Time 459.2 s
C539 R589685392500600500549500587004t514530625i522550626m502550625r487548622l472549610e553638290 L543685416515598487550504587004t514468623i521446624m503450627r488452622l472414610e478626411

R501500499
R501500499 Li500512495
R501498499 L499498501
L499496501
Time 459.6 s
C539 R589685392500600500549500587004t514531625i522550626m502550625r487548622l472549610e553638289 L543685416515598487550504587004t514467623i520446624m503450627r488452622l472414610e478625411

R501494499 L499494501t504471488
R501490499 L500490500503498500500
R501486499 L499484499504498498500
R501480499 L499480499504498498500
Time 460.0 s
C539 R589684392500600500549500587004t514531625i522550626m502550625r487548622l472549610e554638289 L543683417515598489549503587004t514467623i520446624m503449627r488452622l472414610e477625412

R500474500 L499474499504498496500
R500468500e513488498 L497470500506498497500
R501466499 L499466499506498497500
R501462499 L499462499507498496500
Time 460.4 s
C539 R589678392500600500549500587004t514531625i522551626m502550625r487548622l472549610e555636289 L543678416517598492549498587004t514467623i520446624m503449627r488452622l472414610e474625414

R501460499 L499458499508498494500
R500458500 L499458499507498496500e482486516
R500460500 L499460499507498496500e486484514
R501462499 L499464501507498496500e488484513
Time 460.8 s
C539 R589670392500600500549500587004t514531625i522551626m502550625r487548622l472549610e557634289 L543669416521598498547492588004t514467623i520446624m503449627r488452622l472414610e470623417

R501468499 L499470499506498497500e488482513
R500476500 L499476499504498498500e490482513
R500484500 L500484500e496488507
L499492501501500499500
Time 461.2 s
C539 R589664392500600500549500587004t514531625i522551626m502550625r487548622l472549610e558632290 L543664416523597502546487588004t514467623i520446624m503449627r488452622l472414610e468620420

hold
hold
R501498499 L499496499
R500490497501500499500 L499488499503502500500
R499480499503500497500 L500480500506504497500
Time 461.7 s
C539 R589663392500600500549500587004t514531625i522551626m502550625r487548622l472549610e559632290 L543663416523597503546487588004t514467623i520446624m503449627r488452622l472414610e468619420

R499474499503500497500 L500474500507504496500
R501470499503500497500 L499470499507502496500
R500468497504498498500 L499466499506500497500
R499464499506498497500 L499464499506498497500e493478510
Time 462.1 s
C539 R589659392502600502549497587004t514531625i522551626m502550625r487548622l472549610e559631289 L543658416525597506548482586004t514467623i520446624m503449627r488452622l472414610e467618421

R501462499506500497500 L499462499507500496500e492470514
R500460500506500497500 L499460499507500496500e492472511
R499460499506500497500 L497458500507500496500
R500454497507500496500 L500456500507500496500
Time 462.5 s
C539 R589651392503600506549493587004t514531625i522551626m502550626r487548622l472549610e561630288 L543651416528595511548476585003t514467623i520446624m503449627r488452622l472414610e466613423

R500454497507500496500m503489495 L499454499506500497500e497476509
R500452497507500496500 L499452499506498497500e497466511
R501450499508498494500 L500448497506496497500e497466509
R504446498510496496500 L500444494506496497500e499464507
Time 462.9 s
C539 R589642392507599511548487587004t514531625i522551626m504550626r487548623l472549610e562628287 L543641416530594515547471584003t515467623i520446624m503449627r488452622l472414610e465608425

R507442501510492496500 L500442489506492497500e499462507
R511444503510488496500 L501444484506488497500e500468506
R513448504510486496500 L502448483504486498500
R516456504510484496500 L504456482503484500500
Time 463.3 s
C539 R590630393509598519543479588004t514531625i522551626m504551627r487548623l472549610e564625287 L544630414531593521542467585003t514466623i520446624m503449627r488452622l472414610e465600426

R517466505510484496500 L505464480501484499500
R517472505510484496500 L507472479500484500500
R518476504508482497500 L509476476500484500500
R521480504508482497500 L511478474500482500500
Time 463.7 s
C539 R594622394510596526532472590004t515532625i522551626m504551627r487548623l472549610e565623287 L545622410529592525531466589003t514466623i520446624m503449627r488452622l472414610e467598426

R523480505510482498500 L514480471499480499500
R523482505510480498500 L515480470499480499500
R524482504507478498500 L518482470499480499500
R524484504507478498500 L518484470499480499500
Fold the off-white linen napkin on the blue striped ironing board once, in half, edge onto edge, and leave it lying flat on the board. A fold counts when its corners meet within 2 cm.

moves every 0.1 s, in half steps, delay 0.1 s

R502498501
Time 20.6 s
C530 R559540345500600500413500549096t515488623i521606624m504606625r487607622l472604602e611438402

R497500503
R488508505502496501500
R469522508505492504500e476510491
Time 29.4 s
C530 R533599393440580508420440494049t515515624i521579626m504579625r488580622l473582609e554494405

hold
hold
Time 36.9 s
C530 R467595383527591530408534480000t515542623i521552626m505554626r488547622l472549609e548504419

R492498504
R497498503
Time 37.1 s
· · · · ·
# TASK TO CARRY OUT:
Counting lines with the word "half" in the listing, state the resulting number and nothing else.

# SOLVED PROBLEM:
2